Comparative religion is a formal field taught at some universities. Wikipedia, in its arrogant whiteboy Anglo way, says you can do many kinds of upper class things with it but not be clergy of any religion. Fat lot they know. Theism is their only key and criterion. Indigenous religion doesn’t exist to them — only the institutions that have gotten big enough to have a political impact. The anti-institutional Jesus gets lost under Paul’s letters about how to be important and big and more like the Romans.
Comparative culture goes on all the time and many address it, though it has a tendency to become psychology, going on about narcissism and depression, and only recently coming to things that were always considered to be anthropology as invented to cope with the news that if one left England for other continents, people there were different. Their religions were so different it was hard to tell that’s what they were.
Cultures are a version of “race” which is a made-up category to explain a concentration of people pretty much alike at the center but thinning out towards the edges where they could claim the center or not. My current reading book “The Great Human Diasporas” is interested in tracing the clusters and evolutions of genomes — not appearances though those result -- but the actual bioelectrochemical formulas of people, overlain and compared to linguistic “trees” and anecdotes of history to explain them. Generally, they all fit together with no reference to religion, but if religion were included, the pattern wouldn’t be that different.
Though people unconsciously form a kind of personal belief system, which scientists now suggest is formed in the first years of life and is actually a physical structure in the brain, there is also a shared social system of the best way to conduct one’s life in a specific time and place, in what we now call an “ecology” meaning how things fit together to benefit each other.

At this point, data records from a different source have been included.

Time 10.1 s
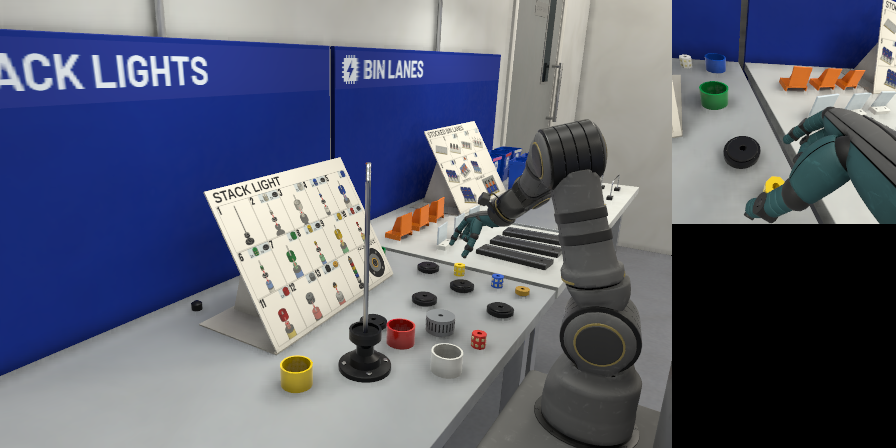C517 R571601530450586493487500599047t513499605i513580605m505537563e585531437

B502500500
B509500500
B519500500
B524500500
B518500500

If one is raised in one weather and political climate and then goes to another, there can be difficulties. Even specifically Christian denominations are each different transplanted ecologies in response to different influences, usually socioeconomic but possibly ethnic, from another time and place.
A major problem now is that the science of the educated world today makes the science of the world until the 20th century pretty much obsolete. One cannot keep proclaiming that God is a Big Guy in the Sky is more than a sometimes wicked metaphor. We are at a point when the key to Christianity, which is the Western concept of biological family, has been called into question. This has terrifying consequences when one considers that’s Trump’s madness was formed by his bad relationship with his father and that the idea of “mafia” is based on family imposition of criminal order.
It is a sign of hope that Il Papa, the Pope, is an embodiment of Jesus rather than a Roman Emperor.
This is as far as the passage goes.